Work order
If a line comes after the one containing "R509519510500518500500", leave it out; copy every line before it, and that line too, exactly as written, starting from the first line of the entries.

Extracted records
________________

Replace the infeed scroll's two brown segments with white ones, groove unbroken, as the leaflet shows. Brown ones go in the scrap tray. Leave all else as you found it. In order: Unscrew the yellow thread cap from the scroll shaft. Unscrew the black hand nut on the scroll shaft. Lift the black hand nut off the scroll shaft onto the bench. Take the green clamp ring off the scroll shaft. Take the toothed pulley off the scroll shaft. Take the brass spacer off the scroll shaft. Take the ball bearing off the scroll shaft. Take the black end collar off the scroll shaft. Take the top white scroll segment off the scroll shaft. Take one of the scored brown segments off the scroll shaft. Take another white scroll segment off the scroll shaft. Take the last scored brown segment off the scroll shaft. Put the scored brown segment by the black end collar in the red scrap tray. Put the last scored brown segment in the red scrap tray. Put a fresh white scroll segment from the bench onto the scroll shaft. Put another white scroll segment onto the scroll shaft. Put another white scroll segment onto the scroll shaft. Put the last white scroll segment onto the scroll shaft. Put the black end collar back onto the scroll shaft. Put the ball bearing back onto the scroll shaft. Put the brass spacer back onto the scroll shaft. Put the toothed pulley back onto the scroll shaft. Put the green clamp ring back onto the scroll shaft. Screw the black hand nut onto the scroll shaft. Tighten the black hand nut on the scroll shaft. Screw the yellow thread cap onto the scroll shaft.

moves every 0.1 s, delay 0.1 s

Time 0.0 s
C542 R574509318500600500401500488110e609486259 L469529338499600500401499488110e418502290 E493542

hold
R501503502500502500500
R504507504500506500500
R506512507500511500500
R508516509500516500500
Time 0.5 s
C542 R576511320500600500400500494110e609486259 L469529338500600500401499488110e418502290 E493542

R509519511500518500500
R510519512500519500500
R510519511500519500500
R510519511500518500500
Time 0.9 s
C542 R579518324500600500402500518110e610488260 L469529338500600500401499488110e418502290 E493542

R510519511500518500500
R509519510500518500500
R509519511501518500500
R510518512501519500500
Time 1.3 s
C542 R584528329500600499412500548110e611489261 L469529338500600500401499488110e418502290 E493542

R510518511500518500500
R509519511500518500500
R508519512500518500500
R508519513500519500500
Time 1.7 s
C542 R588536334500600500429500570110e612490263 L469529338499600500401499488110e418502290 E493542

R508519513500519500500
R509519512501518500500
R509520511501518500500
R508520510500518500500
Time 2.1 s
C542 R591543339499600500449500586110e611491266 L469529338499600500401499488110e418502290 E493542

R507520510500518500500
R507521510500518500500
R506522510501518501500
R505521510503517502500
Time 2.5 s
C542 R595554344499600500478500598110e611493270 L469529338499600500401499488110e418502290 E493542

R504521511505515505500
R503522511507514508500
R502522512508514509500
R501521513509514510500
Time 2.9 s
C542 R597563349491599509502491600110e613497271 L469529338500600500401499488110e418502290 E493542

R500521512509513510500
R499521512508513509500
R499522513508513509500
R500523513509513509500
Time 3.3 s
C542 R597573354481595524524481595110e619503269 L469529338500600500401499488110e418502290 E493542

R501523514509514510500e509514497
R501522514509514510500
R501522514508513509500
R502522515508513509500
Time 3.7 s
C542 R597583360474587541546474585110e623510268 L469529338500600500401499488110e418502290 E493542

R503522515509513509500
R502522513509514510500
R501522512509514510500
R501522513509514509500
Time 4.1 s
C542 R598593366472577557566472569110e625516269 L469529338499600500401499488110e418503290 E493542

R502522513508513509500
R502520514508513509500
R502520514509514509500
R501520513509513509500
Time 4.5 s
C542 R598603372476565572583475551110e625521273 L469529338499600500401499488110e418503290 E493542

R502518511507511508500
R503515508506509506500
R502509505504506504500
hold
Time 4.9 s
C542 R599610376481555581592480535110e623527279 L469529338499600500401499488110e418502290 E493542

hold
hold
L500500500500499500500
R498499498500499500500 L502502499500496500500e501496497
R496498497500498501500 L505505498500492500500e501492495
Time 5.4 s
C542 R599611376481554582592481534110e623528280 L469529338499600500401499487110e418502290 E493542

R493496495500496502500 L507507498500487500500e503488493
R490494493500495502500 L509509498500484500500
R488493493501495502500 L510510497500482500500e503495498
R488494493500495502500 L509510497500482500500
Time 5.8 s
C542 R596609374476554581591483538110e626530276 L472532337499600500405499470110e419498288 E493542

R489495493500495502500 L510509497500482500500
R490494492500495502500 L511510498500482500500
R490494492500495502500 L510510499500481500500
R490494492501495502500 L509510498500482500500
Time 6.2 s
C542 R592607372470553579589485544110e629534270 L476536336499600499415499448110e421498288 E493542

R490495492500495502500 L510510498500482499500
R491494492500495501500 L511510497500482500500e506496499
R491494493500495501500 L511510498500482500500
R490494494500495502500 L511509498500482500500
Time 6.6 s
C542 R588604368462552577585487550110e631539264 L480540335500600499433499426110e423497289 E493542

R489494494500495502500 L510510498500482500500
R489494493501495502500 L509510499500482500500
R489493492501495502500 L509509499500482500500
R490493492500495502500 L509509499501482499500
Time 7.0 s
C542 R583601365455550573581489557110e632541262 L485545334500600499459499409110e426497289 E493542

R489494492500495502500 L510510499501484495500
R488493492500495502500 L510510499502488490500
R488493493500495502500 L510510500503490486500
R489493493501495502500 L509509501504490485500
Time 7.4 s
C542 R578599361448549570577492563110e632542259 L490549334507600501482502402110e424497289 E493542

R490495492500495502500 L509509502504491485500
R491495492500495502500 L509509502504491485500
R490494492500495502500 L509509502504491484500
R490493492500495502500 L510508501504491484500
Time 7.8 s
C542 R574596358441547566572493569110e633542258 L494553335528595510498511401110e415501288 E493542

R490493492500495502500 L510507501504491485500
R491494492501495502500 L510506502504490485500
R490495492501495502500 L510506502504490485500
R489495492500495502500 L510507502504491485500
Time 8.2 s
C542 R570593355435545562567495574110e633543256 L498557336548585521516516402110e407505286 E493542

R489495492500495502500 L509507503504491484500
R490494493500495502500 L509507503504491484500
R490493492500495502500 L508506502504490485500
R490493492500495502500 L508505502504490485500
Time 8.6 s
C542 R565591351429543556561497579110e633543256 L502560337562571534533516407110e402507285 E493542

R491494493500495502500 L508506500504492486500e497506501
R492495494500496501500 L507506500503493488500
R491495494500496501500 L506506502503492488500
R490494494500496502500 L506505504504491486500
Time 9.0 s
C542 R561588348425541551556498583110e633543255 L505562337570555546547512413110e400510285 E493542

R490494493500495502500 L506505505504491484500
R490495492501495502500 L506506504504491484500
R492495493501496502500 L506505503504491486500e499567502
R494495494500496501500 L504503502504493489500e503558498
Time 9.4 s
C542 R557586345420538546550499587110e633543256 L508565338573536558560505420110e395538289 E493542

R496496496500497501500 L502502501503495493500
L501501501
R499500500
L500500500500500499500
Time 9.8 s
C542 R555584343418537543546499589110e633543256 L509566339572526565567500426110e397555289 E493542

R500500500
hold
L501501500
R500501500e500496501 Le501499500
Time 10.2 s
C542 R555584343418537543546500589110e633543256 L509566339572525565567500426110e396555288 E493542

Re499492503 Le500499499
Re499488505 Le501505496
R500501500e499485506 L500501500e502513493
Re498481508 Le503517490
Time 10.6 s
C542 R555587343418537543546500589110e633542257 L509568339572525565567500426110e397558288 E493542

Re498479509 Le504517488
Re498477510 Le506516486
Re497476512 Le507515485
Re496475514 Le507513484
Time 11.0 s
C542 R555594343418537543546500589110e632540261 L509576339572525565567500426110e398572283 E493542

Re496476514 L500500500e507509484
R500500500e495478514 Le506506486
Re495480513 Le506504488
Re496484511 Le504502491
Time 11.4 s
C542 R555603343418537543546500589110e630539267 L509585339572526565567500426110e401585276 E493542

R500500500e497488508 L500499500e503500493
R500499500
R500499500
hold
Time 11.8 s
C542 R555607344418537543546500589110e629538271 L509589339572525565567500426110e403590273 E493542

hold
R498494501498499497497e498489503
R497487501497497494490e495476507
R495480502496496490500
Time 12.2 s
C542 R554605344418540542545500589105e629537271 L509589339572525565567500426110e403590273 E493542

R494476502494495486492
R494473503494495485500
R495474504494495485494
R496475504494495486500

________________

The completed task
Replace the infeed scroll's two brown segments with white ones, groove unbroken, as the leaflet shows. Brown ones go in the scrap tray. Leave all else as you found it. In order: Unscrew the yellow thread cap from the scroll shaft. Unscrew the black hand nut on the scroll shaft. Lift the black hand nut off the scroll shaft onto the bench. Take the green clamp ring off the scroll shaft. Take the toothed pulley off the scroll shaft. Take the brass spacer off the scroll shaft. Take the ball bearing off the scroll shaft. Take the black end collar off the scroll shaft. Take the top white scroll segment off the scroll shaft. Take one of the scored brown segments off the scroll shaft. Take another white scroll segment off the scroll shaft. Take the last scored brown segment off the scroll shaft. Put the scored brown segment by the black end collar in the red scrap tray. Put the last scored brown segment in the red scrap tray. Put a fresh white scroll segment from the bench onto the scroll shaft. Put another white scroll segment onto the scroll shaft. Put another white scroll segment onto the scroll shaft. Put the last white scroll segment onto the scroll shaft. Put the black end collar back onto the scroll shaft. Put the ball bearing back onto the scroll shaft. Put the brass spacer back onto the scroll shaft. Put the toothed pulley back onto the scroll shaft. Put the green clamp ring back onto the scroll shaft. Screw the black hand nut onto the scroll shaft. Tighten the black hand nut on the scroll shaft. Screw the yellow thread cap onto the scroll shaft.

moves every 0.1 s, delay 0.1 s

Time 0.0 s
C542 R574509318500600500401500488110e609486259 L469529338499600500401499488110e418502290 E493542

hold
R501503502500502500500
R504507504500506500500
R506512507500511500500
R508516509500516500500
Time 0.5 s
C542 R576511320500600500400500494110e609486259 L469529338500600500401499488110e418502290 E493542

R509519511500518500500
R510519512500519500500
R510519511500519500500
R510519511500518500500
Time 0.9 s
C542 R579518324500600500402500518110e610488260 L469529338500600500401499488110e418502290 E493542

R510519511500518500500
R509519510500518500500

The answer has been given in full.